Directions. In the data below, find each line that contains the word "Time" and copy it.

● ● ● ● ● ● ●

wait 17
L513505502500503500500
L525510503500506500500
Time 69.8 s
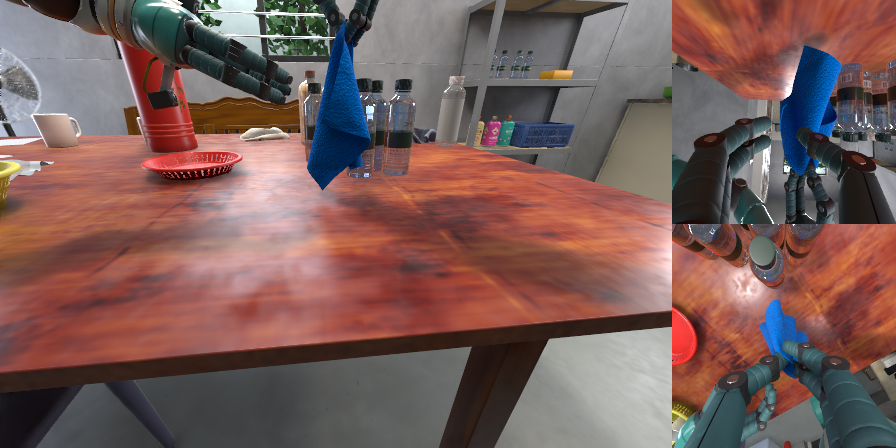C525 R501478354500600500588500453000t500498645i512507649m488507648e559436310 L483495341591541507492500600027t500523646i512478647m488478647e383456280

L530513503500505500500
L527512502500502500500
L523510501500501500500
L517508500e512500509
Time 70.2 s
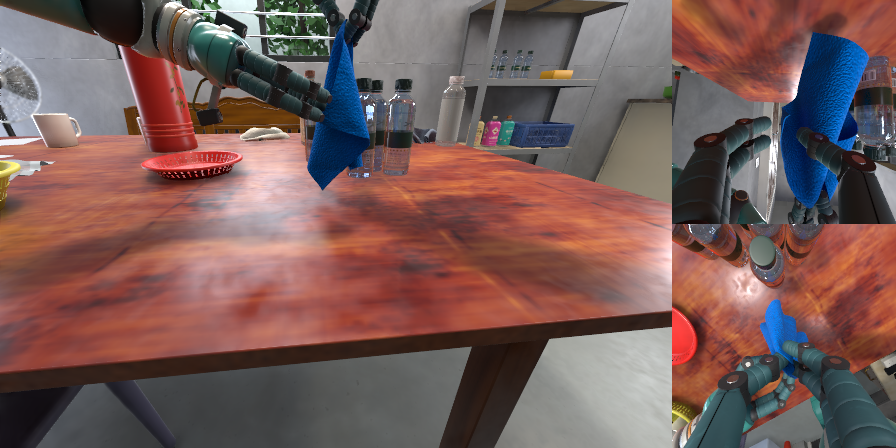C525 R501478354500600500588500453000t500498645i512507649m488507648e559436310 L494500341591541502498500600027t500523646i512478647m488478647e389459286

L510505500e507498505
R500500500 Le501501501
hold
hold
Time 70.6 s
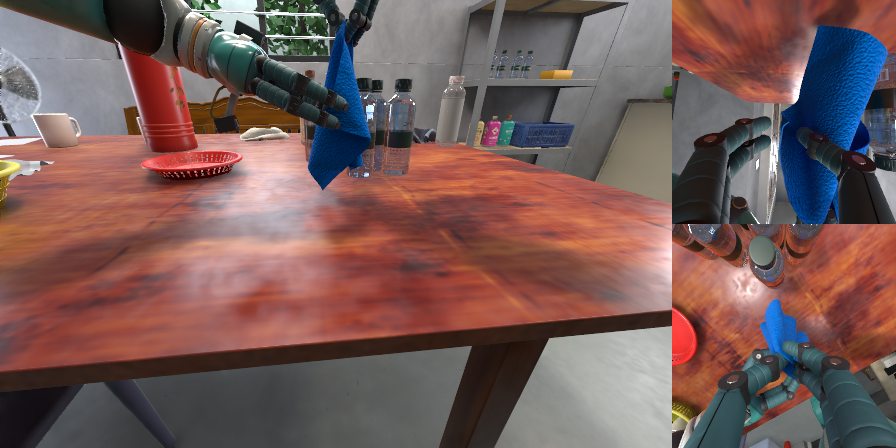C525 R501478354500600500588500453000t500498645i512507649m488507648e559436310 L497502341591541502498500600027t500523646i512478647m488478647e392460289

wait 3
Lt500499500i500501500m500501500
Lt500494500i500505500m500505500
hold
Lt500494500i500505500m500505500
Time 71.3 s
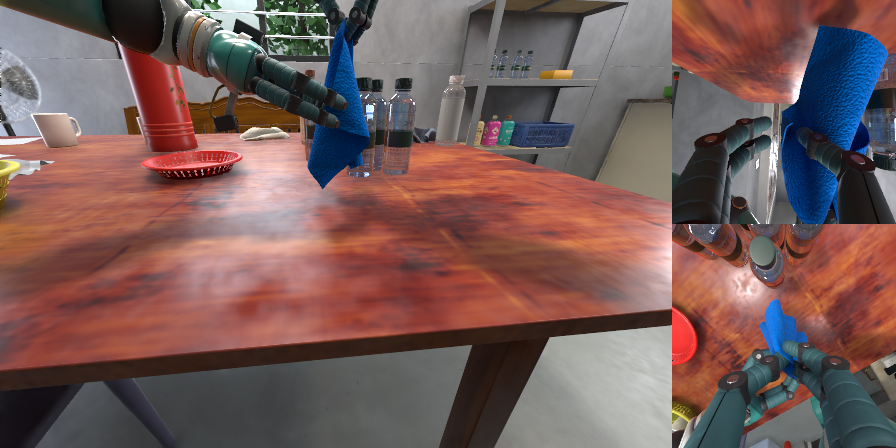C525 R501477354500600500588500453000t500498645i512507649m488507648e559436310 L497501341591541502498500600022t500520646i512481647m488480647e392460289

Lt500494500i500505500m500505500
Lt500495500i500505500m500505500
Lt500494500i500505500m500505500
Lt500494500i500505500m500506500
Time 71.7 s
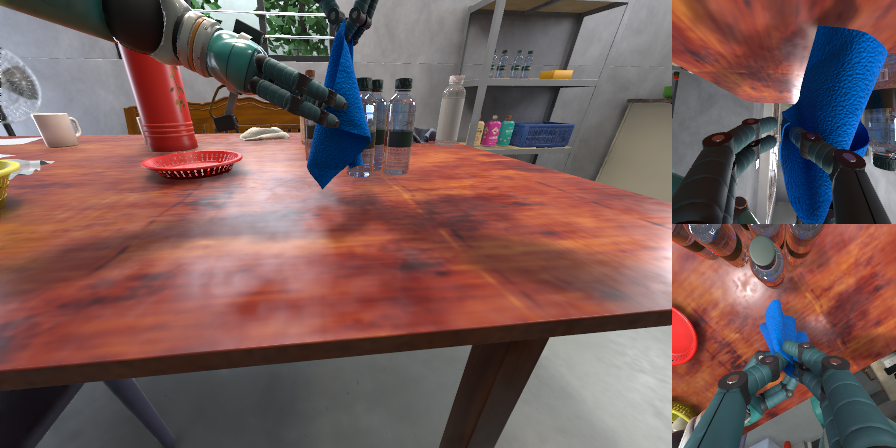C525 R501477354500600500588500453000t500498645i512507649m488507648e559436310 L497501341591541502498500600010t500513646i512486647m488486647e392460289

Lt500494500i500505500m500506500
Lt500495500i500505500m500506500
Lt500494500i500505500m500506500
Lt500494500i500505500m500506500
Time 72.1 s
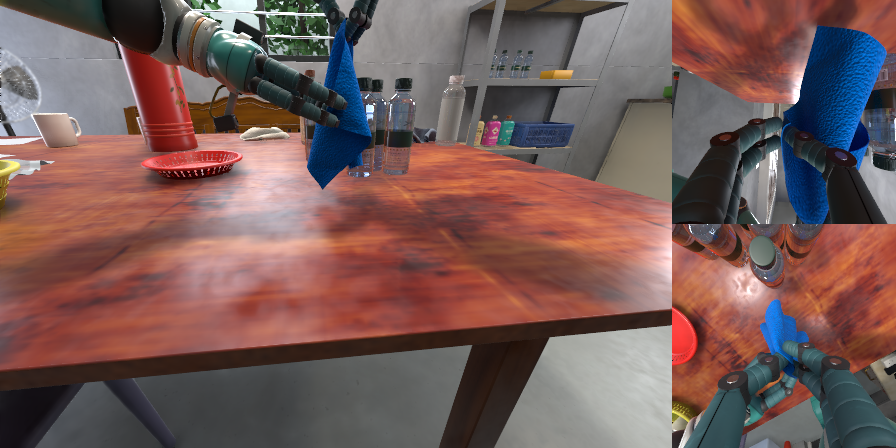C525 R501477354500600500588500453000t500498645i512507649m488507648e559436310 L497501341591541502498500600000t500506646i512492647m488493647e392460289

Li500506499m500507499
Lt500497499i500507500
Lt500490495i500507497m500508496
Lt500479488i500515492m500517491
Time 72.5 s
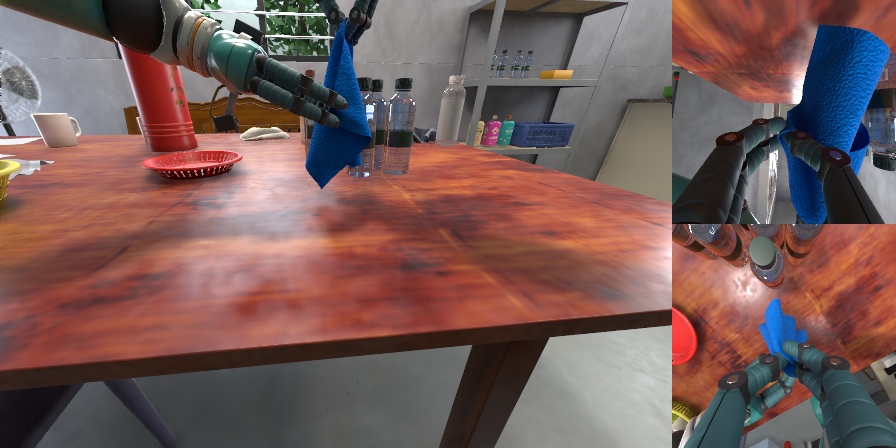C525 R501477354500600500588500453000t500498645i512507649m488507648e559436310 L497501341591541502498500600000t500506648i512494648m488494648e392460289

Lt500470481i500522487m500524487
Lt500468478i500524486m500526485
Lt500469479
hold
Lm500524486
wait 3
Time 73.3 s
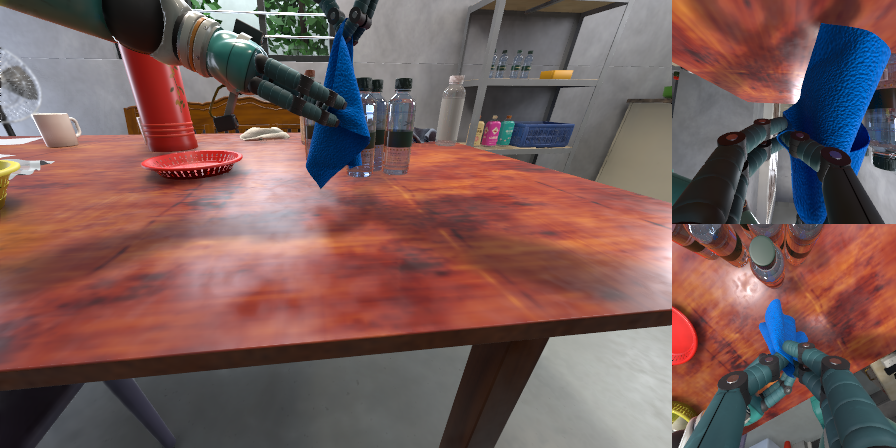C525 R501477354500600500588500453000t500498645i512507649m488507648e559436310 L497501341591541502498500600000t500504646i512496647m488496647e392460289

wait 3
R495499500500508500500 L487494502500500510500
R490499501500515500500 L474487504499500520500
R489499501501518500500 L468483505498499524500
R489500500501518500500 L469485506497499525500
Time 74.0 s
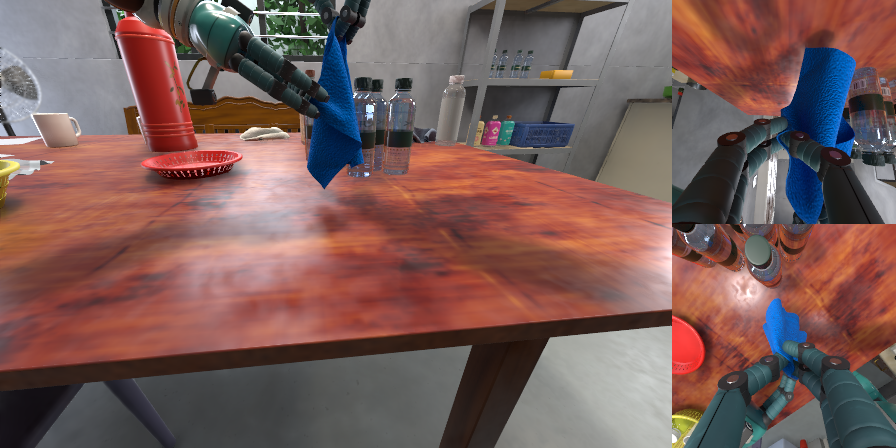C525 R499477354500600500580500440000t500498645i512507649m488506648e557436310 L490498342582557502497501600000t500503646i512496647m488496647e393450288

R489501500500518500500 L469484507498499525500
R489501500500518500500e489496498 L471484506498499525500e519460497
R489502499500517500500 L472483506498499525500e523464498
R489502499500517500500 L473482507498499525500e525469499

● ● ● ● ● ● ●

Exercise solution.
Time 69.8 s
Time 70.2 s
Time 70.6 s
Time 71.3 s
Time 71.7 s
Time 72.1 s
Time 72.5 s
Time 73.3 s
Time 74.0 s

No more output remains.